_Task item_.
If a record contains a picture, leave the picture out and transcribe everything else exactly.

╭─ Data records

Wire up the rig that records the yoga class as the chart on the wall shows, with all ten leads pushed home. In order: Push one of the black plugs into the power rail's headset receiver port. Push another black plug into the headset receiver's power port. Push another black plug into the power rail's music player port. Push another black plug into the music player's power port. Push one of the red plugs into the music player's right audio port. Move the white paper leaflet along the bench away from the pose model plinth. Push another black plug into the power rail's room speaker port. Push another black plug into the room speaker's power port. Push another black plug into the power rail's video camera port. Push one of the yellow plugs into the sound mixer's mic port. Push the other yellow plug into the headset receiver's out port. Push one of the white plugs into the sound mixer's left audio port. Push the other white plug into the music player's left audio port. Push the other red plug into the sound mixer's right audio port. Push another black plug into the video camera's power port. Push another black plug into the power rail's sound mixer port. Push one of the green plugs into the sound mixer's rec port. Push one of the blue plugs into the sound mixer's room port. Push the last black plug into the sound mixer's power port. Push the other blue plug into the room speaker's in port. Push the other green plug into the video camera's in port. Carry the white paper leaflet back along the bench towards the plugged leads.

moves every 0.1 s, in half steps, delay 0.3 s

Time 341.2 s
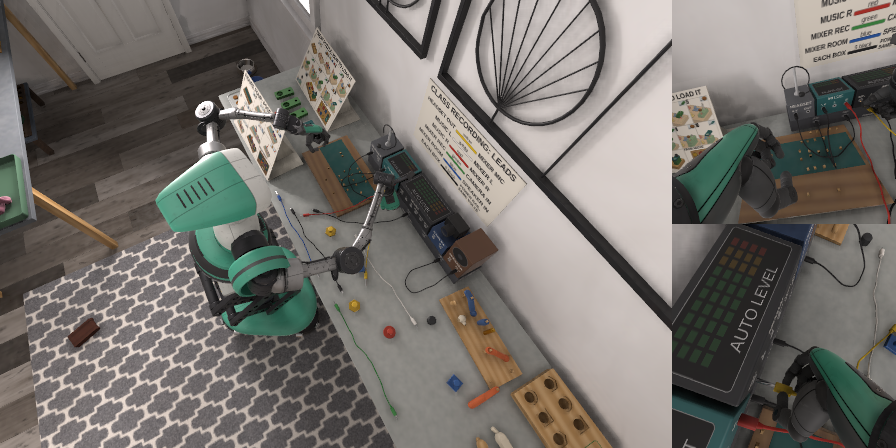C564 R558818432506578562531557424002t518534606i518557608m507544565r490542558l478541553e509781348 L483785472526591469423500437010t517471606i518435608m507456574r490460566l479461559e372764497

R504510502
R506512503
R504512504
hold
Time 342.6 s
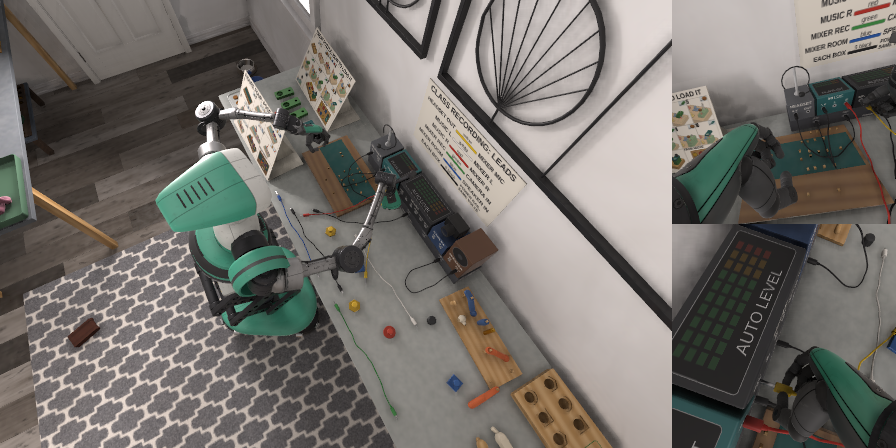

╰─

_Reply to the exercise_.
Wire up the rig that records the yoga class as the chart on the wall shows, with all ten leads pushed home. In order: Push one of the black plugs into the power rail's headset receiver port. Push another black plug into the headset receiver's power port. Push another black plug into the power rail's music player port. Push another black plug into the music player's power port. Push one of the red plugs into the music player's right audio port. Move the white paper leaflet along the bench away from the pose model plinth. Push another black plug into the power rail's room speaker port. Push another black plug into the room speaker's power port. Push another black plug into the power rail's video camera port. Push one of the yellow plugs into the sound mixer's mic port. Push the other yellow plug into the headset receiver's out port. Push one of the white plugs into the sound mixer's left audio port. Push the other white plug into the music player's left audio port. Push the other red plug into the sound mixer's right audio port. Push another black plug into the video camera's power port. Push another black plug into the power rail's sound mixer port. Push one of the green plugs into the sound mixer's rec port. Push one of the blue plugs into the sound mixer's room port. Push the last black plug into the sound mixer's power port. Push the other blue plug into the room speaker's in port. Push the other green plug into the video camera's in port. Carry the white paper leaflet back along the bench towards the plugged leads.

moves every 0.1 s, in half steps, delay 0.3 s

Time 341.2 s
C564 R558818432506578562531557424002t518534606i518557608m507544565r490542558l478541553e509781348 L483785472526591469423500437010t517471606i518435608m507456574r490460566l479461559e372764497

R504510502
R506512503
R504512504
hold
Time 342.6 s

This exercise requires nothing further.